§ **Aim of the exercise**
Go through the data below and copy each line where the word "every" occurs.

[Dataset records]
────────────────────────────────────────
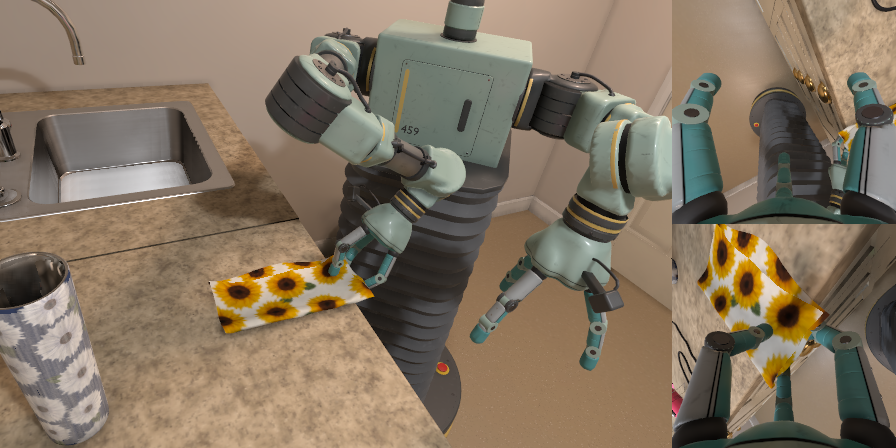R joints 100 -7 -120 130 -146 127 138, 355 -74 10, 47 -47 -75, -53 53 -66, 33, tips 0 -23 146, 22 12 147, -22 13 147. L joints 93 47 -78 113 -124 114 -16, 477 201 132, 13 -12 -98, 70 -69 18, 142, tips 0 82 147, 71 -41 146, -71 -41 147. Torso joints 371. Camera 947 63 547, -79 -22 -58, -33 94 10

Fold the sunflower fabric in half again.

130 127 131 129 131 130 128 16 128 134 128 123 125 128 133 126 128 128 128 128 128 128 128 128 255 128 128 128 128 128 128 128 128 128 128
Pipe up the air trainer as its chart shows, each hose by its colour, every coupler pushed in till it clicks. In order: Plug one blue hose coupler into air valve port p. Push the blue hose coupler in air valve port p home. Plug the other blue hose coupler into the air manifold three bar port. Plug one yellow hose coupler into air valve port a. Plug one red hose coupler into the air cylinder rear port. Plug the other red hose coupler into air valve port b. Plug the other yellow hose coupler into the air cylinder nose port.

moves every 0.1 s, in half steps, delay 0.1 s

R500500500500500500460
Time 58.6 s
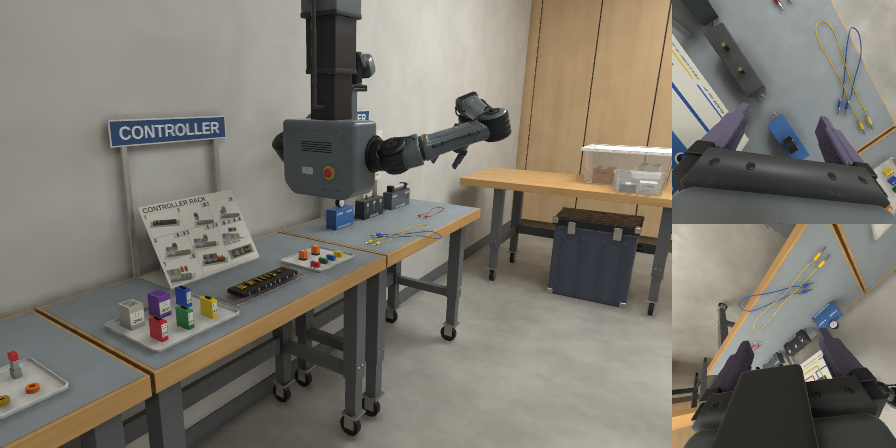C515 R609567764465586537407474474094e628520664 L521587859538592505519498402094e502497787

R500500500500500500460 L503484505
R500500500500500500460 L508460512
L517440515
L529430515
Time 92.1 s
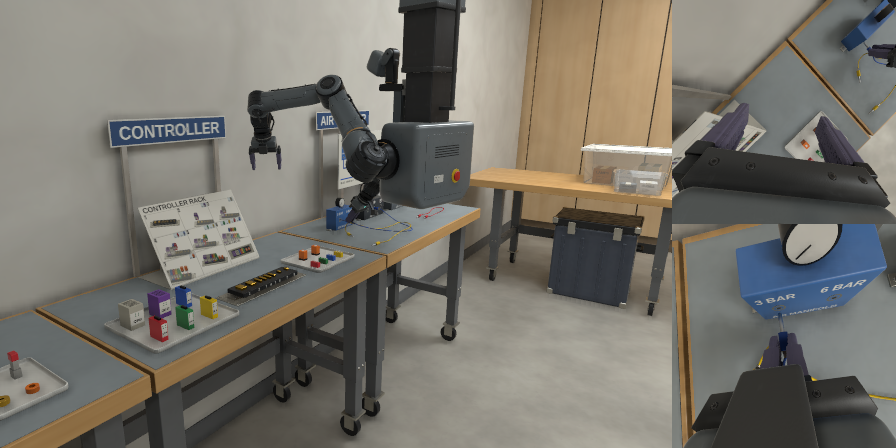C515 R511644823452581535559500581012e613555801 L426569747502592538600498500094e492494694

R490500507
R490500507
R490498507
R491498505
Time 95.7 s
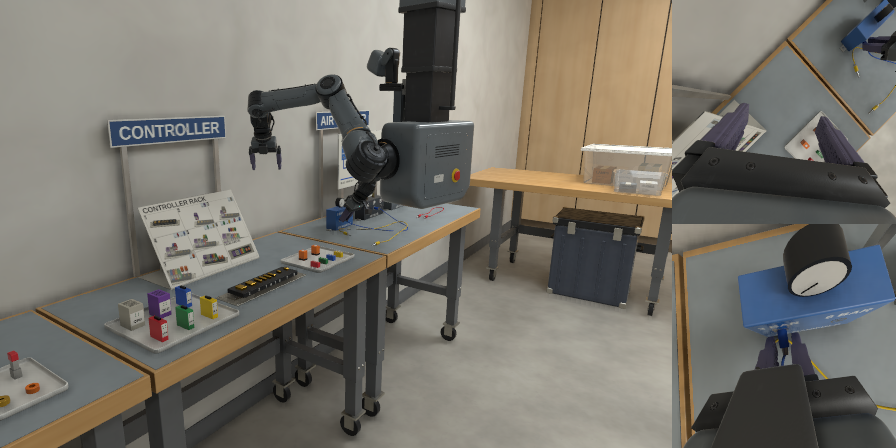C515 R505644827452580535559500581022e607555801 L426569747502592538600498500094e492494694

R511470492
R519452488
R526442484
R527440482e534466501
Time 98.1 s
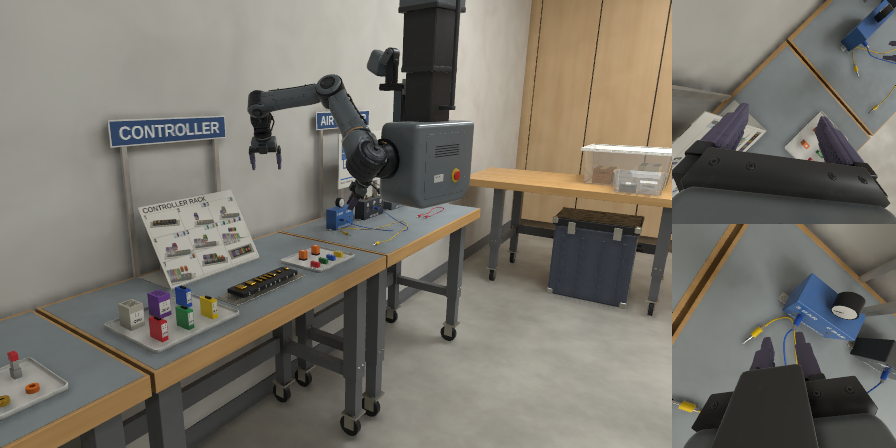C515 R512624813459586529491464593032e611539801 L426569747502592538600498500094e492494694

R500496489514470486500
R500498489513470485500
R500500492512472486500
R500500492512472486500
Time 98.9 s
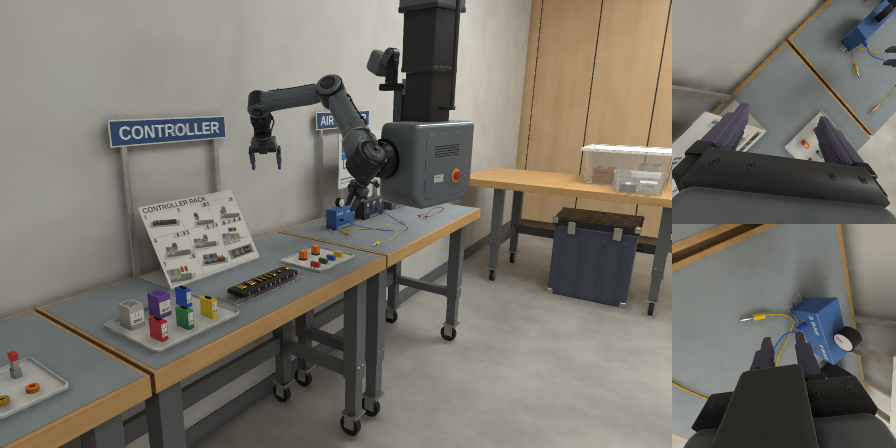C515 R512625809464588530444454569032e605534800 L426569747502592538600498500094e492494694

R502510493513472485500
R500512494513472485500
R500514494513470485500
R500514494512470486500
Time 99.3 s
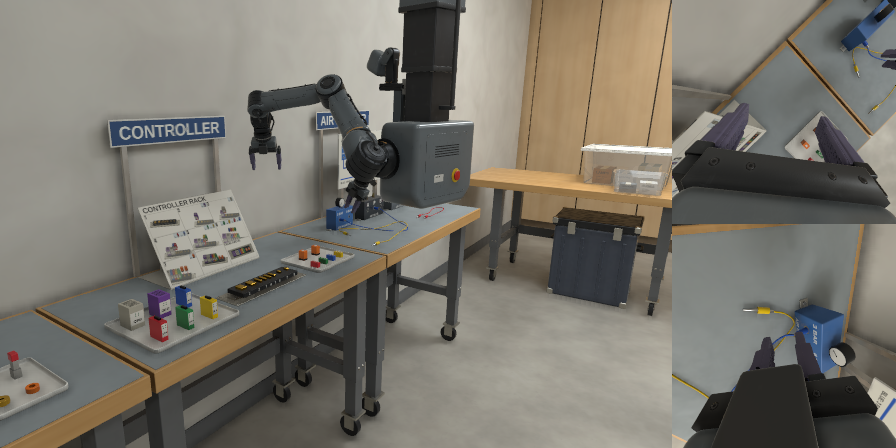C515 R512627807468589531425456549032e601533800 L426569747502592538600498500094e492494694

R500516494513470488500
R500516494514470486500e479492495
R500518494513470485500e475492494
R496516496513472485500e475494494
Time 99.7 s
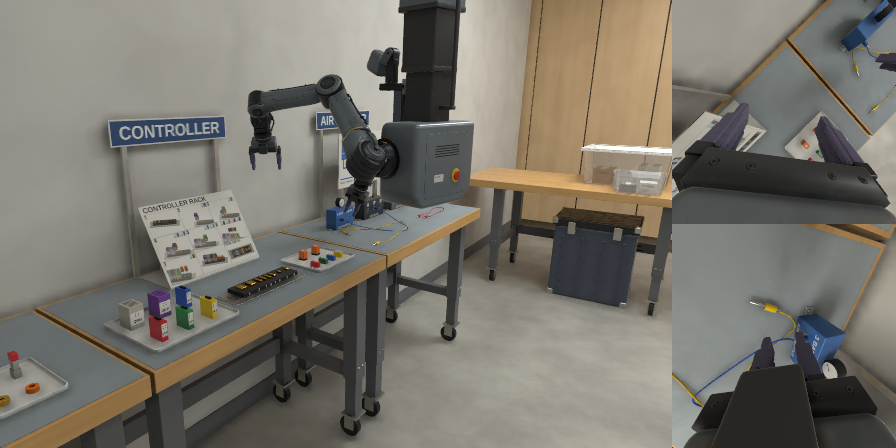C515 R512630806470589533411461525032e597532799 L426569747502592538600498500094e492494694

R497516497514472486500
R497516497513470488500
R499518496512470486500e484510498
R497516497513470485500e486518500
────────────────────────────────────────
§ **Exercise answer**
Pipe up the air trainer as its chart shows, each hose by its colour, every coupler pushed in till it clicks. In order: Plug one blue hose coupler into air valve port p. Push the blue hose coupler in air valve port p home. Plug the other blue hose coupler into the air manifold three bar port. Plug one yellow hose coupler into air valve port a. Plug one red hose coupler into the air cylinder rear port. Plug the other red hose coupler into air valve port b. Plug the other yellow hose coupler into the air cylinder nose port.
moves every 0.1 s, in half steps, delay 0.1 s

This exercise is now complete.